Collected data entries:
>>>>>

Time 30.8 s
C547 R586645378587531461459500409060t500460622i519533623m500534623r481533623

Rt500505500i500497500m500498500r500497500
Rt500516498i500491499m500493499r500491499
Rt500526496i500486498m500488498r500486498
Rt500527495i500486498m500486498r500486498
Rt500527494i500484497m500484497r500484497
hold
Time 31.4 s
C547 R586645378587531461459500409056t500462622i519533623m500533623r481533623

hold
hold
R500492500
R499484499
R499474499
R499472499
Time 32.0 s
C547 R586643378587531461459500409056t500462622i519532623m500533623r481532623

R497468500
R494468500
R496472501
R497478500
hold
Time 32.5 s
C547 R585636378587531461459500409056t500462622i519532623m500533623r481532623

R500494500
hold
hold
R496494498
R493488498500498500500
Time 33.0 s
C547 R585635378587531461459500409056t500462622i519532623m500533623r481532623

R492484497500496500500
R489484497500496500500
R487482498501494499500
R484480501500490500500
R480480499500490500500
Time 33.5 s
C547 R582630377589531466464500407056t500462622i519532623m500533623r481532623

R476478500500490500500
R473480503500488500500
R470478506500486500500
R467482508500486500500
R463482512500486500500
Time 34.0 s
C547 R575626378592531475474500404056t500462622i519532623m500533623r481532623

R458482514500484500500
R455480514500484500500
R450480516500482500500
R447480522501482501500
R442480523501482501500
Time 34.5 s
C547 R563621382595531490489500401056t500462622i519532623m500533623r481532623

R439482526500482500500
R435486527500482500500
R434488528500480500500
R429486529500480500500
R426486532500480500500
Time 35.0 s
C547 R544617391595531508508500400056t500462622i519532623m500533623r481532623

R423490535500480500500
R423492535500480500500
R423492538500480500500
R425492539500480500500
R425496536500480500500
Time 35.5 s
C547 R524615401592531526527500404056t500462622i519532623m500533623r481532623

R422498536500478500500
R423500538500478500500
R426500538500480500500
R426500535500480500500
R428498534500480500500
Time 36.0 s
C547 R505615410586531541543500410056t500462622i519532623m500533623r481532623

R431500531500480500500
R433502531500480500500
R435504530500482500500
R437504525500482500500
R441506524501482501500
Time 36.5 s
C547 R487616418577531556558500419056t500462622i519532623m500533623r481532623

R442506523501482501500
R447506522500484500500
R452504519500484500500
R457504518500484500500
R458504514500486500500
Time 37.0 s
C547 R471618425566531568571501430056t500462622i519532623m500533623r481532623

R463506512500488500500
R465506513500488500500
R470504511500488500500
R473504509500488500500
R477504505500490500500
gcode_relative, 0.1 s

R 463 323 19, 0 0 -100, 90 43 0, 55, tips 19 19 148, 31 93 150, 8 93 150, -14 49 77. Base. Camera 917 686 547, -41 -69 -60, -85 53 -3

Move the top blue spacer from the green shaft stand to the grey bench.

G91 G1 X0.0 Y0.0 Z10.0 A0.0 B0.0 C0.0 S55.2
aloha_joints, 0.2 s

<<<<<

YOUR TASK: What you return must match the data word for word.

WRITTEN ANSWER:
Time 30.8 s
C547 R586645378587531461459500409060t500460622i519533623m500534623r481533623

Rt500505500i500497500m500498500r500497500
Rt500516498i500491499m500493499r500491499
Rt500526496i500486498m500488498r500486498
Rt500527495i500486498m500486498r500486498
Rt500527494i500484497m500484497r500484497
hold
Time 31.4 s
C547 R586645378587531461459500409056t500462622i519533623m500533623r481533623

hold
hold
R500492500
R499484499
R499474499
R499472499
Time 32.0 s
C547 R586643378587531461459500409056t500462622i519532623m500533623r481532623

R497468500
R494468500
R496472501
R497478500
hold
Time 32.5 s
C547 R585636378587531461459500409056t500462622i519532623m500533623r481532623

R500494500
hold
hold
R496494498
R493488498500498500500
Time 33.0 s
C547 R585635378587531461459500409056t500462622i519532623m500533623r481532623

R492484497500496500500
R489484497500496500500
R487482498501494499500
R484480501500490500500
R480480499500490500500
Time 33.5 s
C547 R582630377589531466464500407056t500462622i519532623m500533623r481532623

R476478500500490500500
R473480503500488500500
R470478506500486500500
R467482508500486500500
R463482512500486500500
Time 34.0 s
C547 R575626378592531475474500404056t500462622i519532623m500533623r481532623

R458482514500484500500
R455480514500484500500
R450480516500482500500
R447480522501482501500
R442480523501482501500
Time 34.5 s
C547 R563621382595531490489500401056t500462622i519532623m500533623r481532623

R439482526500482500500
R435486527500482500500
R434488528500480500500
R429486529500480500500
R426486532500480500500
Time 35.0 s
C547 R544617391595531508508500400056t500462622i519532623m500533623r481532623

R423490535500480500500
R423492535500480500500
R423492538500480500500
R425492539500480500500
R425496536500480500500
Time 35.5 s
C547 R524615401592531526527500404056t500462622i519532623m500533623r481532623

R422498536500478500500
R423500538500478500500
R426500538500480500500
R426500535500480500500
R428498534500480500500
Time 36.0 s
C547 R505615410586531541543500410056t500462622i519532623m500533623r481532623

R431500531500480500500
R433502531500480500500
R435504530500482500500
R437504525500482500500
R441506524501482501500
Time 36.5 s
C547 R487616418577531556558500419056t500462622i519532623m500533623r481532623

R442506523501482501500
R447506522500484500500
R452504519500484500500
R457504518500484500500
R458504514500486500500
Time 37.0 s
C547 R471618425566531568571501430056t500462622i519532623m500533623r481532623

R463506512500488500500
R465506513500488500500
R470504511500488500500
R473504509500488500500
R477504505500490500500
gcode_relative, 0.1 s

R 463 323 19, 0 0 -100, 90 43 0, 55, tips 19 19 148, 31 93 150, 8 93 150, -14 49 77. Base. Camera 917 686 547, -41 -69 -60, -85 53 -3

Move the top blue spacer from the green shaft stand to the grey bench.

G91 G1 X0.0 Y0.0 Z10.0 A0.0 B0.0 C0.0 S55.2
aloha_joints, 0.2 s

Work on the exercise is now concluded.